2011-05-26 Thread Jason Dagit
On Wed, May 25, 2011 at 4:02 PM, Ivan Lazar Miljenovic
ivan.miljeno...@gmail.com wrote:
 On 26 May 2011 08:49, wren ng thornton w...@freegeek.org wrote:
 On 5/25/11 1:03 PM, Bryan O'Sullivan wrote:

 On Wed, May 25, 2011 at 5:59 AM, Ivan Lazar Miljenovic
 ivan.miljeno...@gmail.com  wrote:

 Well, using the Char8 version.

 Just because you *could* do that, it doesn't mean that you *should*. It's
 a
 bad idea to use bytestrings for manipulating text, yet the only plausible
 reason to have wl-pprint handle bytestrings is so that they can be used as
 text.

 It's worth highlighting that even with the Char8 version of ByteStrings you
 still run into encoding issues. Remember the days before Unicode came about?
 True, 8-bit encodings are often ASCII-compatible and therefore the
 representation of digits and whitespace are consistent regardless of
 (ASCII-compatible) encoding, but that's still just begging for issues. What
 are the semantics of the byte 0xA0 with respect to pretty-printing issues
 like linewraps? Are they consistent among all extant 8-bit encodings? What
 about bytes in 0x80..0x9F? What about 0x7F for that matter?

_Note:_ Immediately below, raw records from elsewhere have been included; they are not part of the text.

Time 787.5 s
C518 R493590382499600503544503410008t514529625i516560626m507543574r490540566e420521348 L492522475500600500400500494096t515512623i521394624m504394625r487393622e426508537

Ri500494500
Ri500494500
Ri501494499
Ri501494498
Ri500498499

 I won't say that ByteStrings should never be used for text (there are plenty
 of programs whose use of text involves only whitespace splitting and moving
 around the resultant opaque blobs of memory). But at a bare minimum, the use
 of ByteStrings for encoding text needs to be done via newtype wrapper(s)
 which keep track of the encoding. Especially for typeclass instances.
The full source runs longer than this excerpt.